Department of Pharmacology, College of Basic Medical Sciences, Jilin University, 126 Xinmin Street, Changchun 130012, China.
School of Nursing, Jilin University, 965 Xinjiang Street, Changchun 130012, China.
Int J Mol Sci. 2023 Aug 31;24(17):13531. doi: 10.3390/ijms241713531.

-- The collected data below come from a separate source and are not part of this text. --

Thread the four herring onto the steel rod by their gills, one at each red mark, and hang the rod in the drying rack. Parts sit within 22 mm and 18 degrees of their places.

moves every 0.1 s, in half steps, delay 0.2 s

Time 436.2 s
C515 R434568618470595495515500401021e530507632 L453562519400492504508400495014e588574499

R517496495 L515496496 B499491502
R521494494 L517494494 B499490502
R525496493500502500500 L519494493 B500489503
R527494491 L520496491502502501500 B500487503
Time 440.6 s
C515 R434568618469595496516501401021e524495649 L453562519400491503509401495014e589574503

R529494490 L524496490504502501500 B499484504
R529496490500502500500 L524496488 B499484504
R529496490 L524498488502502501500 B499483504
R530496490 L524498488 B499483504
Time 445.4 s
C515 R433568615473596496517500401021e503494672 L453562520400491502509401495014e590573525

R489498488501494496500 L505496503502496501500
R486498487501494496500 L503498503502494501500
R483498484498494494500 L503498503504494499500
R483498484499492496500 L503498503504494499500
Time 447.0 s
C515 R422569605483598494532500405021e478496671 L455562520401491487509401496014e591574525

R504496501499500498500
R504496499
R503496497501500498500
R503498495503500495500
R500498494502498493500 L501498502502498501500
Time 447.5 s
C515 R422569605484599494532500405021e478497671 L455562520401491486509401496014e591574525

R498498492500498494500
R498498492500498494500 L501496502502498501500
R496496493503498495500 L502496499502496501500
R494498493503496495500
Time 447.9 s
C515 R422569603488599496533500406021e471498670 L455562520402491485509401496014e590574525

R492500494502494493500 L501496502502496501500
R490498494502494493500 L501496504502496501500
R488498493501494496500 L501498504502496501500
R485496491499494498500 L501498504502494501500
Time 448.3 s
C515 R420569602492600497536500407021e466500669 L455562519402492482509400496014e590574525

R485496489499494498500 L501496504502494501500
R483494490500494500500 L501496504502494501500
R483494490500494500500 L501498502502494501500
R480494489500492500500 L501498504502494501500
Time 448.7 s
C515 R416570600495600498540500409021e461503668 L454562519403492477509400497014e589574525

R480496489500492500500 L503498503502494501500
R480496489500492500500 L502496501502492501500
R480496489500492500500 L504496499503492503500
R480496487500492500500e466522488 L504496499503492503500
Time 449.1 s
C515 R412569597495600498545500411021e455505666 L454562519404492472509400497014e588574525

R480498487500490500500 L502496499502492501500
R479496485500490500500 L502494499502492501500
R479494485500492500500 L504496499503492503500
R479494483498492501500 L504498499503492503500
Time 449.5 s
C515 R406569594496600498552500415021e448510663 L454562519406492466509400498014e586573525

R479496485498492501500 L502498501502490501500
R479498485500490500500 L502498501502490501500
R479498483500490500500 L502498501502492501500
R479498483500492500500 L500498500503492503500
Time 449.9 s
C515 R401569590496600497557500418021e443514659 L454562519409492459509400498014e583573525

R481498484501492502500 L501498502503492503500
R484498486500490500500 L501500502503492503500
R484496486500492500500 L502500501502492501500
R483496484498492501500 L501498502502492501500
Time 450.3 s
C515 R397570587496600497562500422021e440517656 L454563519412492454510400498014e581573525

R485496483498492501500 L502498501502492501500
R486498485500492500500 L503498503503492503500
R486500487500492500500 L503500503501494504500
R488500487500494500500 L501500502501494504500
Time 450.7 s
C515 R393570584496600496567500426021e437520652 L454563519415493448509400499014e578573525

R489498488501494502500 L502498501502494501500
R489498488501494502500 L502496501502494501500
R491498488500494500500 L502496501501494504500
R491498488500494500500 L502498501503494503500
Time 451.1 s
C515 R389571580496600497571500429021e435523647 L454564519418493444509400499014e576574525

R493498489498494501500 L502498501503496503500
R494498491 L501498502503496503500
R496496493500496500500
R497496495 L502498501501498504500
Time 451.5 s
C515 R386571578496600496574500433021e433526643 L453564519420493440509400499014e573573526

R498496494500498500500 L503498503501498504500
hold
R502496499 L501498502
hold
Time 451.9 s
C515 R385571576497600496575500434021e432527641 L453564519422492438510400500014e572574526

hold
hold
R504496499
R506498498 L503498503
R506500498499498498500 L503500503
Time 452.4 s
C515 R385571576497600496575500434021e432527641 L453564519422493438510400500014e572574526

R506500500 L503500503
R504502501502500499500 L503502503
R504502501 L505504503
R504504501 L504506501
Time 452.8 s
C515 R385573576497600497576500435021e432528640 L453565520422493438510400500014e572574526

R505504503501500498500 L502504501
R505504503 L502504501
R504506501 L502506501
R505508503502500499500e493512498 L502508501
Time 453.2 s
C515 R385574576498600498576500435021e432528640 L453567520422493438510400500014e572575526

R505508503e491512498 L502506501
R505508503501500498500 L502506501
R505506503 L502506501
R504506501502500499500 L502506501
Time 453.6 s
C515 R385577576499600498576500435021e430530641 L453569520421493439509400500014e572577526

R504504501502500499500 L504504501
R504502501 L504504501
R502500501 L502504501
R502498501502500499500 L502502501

Currently studies on the correlation between obesity and Alzheimer's disease (AD) are still unclear. In addition, few indicators have been used to evaluate obesity, which has failed to comprehen-sively study the correlations between body fat mass, body fat distribution, and AD. Thus, this study innovatively utilized bioinformatics and Mendelian randomization (MR) to explore the key targets of obesity-induced AD, and investigate the causal associations between different types of obesity and key targets. The common targets of obesity and AD were screened using the GeneCards database, and functional and pathway annotations were carried out, thereby revealing the key target. MR analysis was conducted between body anthropometric indexes of obesity and the key target using an IVW model. Bioinformatics analysis revealed Apolipoprotein E (APOE) as the key target of obesity-induced AD. MR results showed that body mass index (BMI) had a negative causal association with APOE2, while body fat percentage (BFP) and trunk fat percentage (TFP) had no significant causal association with APOE2; BMI, BFP, and TFP had a negative causal association with APOE3, and none had any significant causal association with APOE4. In conclusion, there is a correlation between obesity and AD, which is mainly due to the polymorphism of the APOE gene rather than adipose tissue distribution. APOE3 carriers may be more susceptible to obesity, while the risk of AD caused by APOE2 and APOE4 may not be induced by obesity. This study sheds new light on current disputes. At the same time, it is suggested to regulate the body fat mass of APOE3 carriers in the early stage, and to reduce the risk of AD.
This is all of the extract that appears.